Postby MrMustang1965 » Fri Apr 07, 2006 12:39 am

from the DMN:

Kevin Blackistone's column for Friday, April 7, 2006



As the football-playing Mustangs began trickling back to the Hilltop for practice back in August 1999, their school was suspending an assistant coach, retaining a law firm and notifying the NCAA about some potential rules violations uncovered that summer.

Four months later, SMU fired that assistant – saying he encouraged a recruit to have someone else take his entrance exam for him and offered several hundred dollars in inducements over several years – and flogged itself by, among other things, temporarily cutting a few scholarships.

The university absolved of wrongdoing everyone else in the football program, including head coach Mike Cavan, whom it didn't even charge with lacking control.

Cavan, who was hired in 1997 on a five-year deal that was extended, lasted two more seasons. His tenure, which included the Mustangs lone post-death penalty winning season in 1997, ended after athletic director Jim Copeland announced infamously, "I've seen enough."

Now seven weeks from retirement and a few weeks into recovery from a serious surgery, Copeland isn't that patient or forgiving. On Thursday, he fired men's basketball coach Jimmy Tubbs, whom he hired only two years ago.

Copeland acted two months after the school informed the NCAA of possible rules violations in Tubbs' program, some of which, The Dallas Morning News reported recently, include allegations that Tubbs gave a player laundry detergent and practiced his team more than the 20 hours per week the NCAA allows.

As Allen Iverson might wonder, "We're talking soap and practice?"

What appears to be a punishment that overwhelms the crime wasn't lost on Copeland.

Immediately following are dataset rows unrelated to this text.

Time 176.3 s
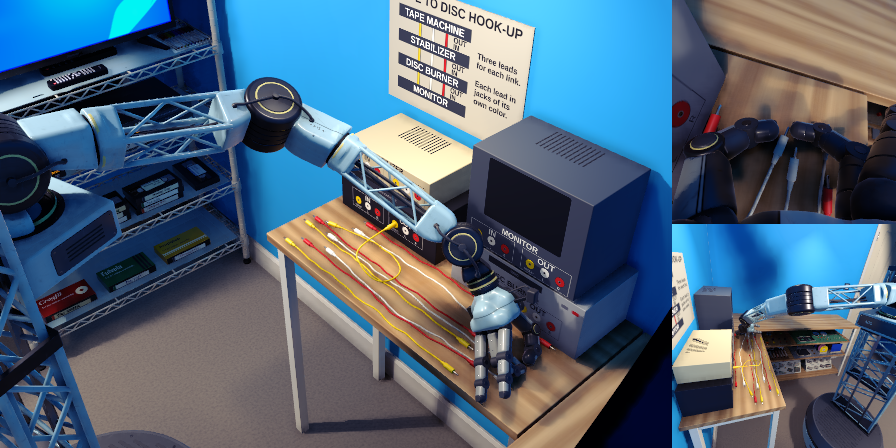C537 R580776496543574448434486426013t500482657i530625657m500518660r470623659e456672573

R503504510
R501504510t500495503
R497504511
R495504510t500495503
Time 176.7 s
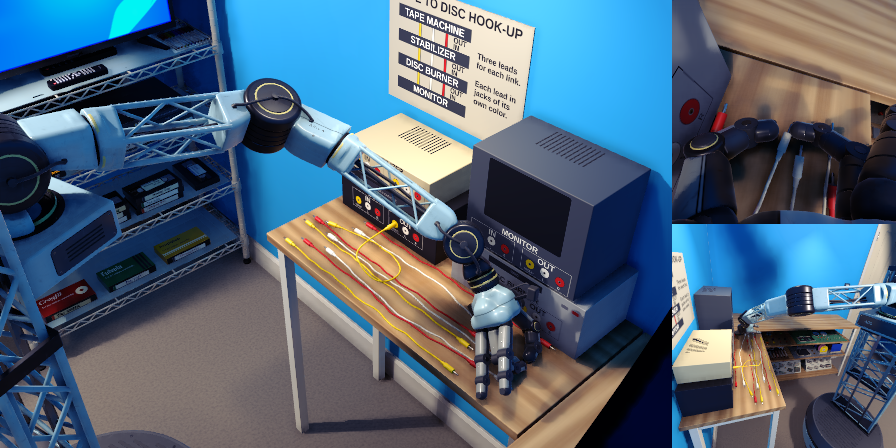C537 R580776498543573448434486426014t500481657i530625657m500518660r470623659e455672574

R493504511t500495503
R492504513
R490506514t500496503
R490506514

"The few incidents described in recent media reports are not the sum of the alleged violations in the program," Copeland stated Thursday in a prepared press release. "Those incidents would not, in themselves, warrant significant action on the part of the university."

The really worrisome thing is that we'll have to wait to find out what more SMU has that might warrant the action it just took, because the school just fired a man based on allegations in an investigation that is not yet complete.

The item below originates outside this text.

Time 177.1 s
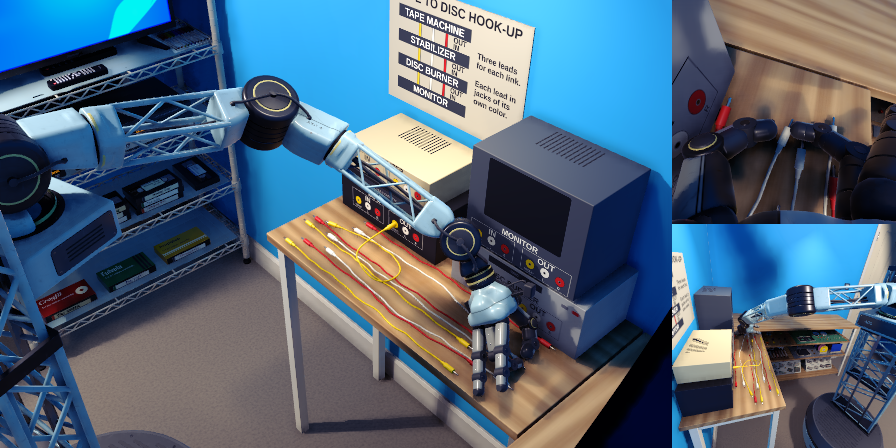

That's not right. It's not fair. It doesn't even make sense given that a new athletic director, Steve Orsini, is scheduled to take over in June. Why not let him call the shot after all the information is in?

It suggests that there is some other explanation to firing Tubbs and that the possible rules violations are nothing more than a convenient excuse to get rid of someone the school was never comfortable with anyway.

Had SMU really believed in Tubbs, it would've given him more than a four-year contract to begin with or at least rewarded him with an extra year after he took the losing team he inherited to a .500 record his first season. The football coach has received raises despite not producing a winning season.

Given SMU's history, it is understandable that the school is more sensitive to having its athletic department employees precisely follow every letter of NCAA law. But if SMU is admitting that none of what has been reported would be cause for a firing, why not place Tubbs on some sort of restrictions until the investigation is complete?

After all, if the investigation finds nothing more than what we know, SMU not only erred, but it also shot itself in the hoof.

As it stands, the school probably hurt itself more, no matter the outcome of the investigation, than it damaged Tubbs by putting a dishonorable discharge on his resume.

Tubbs is a one-time state championship Dallas high school coach beloved by many in local and state school coaching circles. Dismissing him in this fashion will shred whatever goodwill the athletic department has re-established between the University Park campus and Dallas proper, especially black Dallas, since the Larry Johnson debacle of the late '80s.

People who know Tubbs even better than I think I do will be hard-pressed to believe he did anything so egregious as to cause him to be fired. Tubbs doesn't strike one as a slickster in the basketball coaching fraternity but as a down-to-earth guy who can be trusted.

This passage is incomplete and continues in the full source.